The analyst advised investors to stay selective, balancing large-cap stability with mid-cap growth potential.
India’s information technology sector has evolved considerably since its early years in the 1960s, when firms such as TCS quietly coded for foreign clients. Liberalisation in the 1980s and 1990s paved the way for its growth and Y2K hysteria and the first internet bubble, cementing India as the world’s outsourcing hub.
Firms such as Infosys, Wipro, and HCLTech rode that wave, while the following decade saw cloud, mobile, and digital transformation drive another leg of expansion.
According to SEBI-registered analyst Pradeep Carpenter, the sector has weathered its share of headwinds, too.
From U.S. visa crackdowns in the late 2010s to the post-2022 slowdown brought on by cautious clients and competition from in-house Global Capability Centres, Indian IT has had to adapt at every turn.
COVID-19 gave the industry a boost as digitisation surged, but Carpenter said the next big test is already here: generative AI. While it is eroding routine work, it is also creating new opportunities for companies that can position themselves as AI integrators.
Outlook For Investors
Carpenter also said that the large stocks, such as TCS, Infosys, HCLTech, and Tech Mahindra, have long-term staying power as they are cash-rich, have large global client bases, and are in a position to invest in automation and artificial intelligence.
He added that their earnings are under pressure in the near term as legacy deals shrink and the company has to spend on reskilling, but margins would improve with investments in the coming two to three years.
Smaller mid-caps like Persistent Systems, Coforge, Tata Elxsi, KPIT may witness rapid growth if they are able to create niches in areas such as BFSI, engineering, automotive, and healthcare, but their smaller size makes them susceptible to volatility in earnings and share price, he added.
What Should Investors Do?
Carpenter suggested investors remain invested in the sector but be selective. Companies overly dependent on low-value, commoditised work such as basic testing are most exposed to disruption from AI and GCCs, he said.
Instead, he advised looking for signs of a strong AI-driven pipeline, specialised expertise, and deep partnerships with cloud or AI platform providers.
He recommended a “barbell” approach: keep large caps like TCS and Infosys at the core for stability and dividends, while adding exposure to mid-cap innovators such as Persistent or Tata Elxsi for growth.

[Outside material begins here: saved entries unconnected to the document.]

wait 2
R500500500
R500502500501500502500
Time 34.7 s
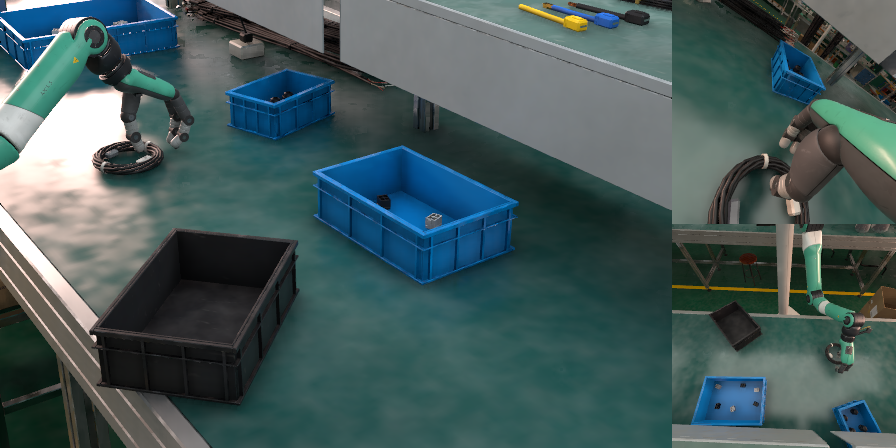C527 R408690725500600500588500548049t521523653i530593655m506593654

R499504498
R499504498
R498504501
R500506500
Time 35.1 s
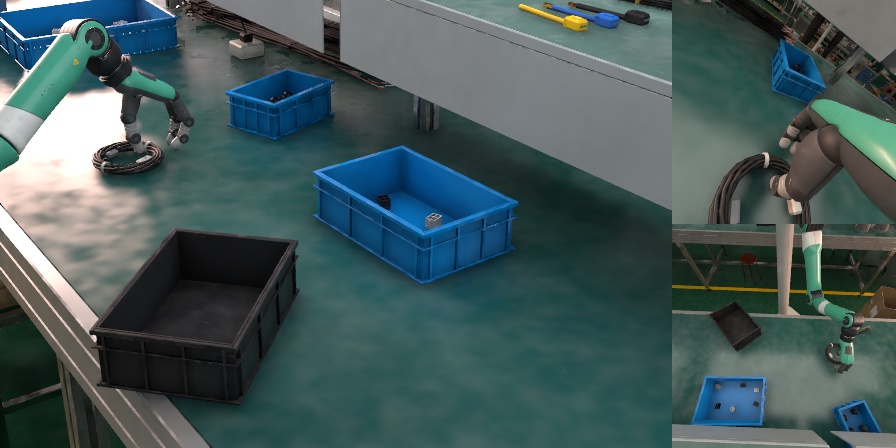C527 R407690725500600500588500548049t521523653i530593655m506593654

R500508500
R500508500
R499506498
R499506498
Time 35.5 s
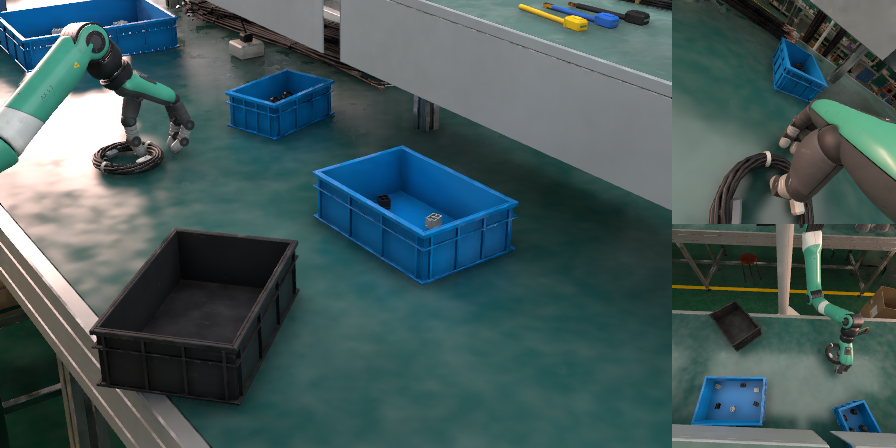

Before buying, Carpenter said investors should check for proof points, including the share of revenue coming from AI-led services, recent wins in AI-heavy projects, employee reskilling and certifications, and whether margins are holding up during the transition.
The shift to AI-led IT, Carpenter emphasised, is a long-term story. Investors should have a three-to-five-year view, expecting near-term volatility before the benefits filter into financials.
Carpenter said that exiting Indian IT now would mean stepping away from one of India’s most competitive industries just as it is reinventing itself for the AI age.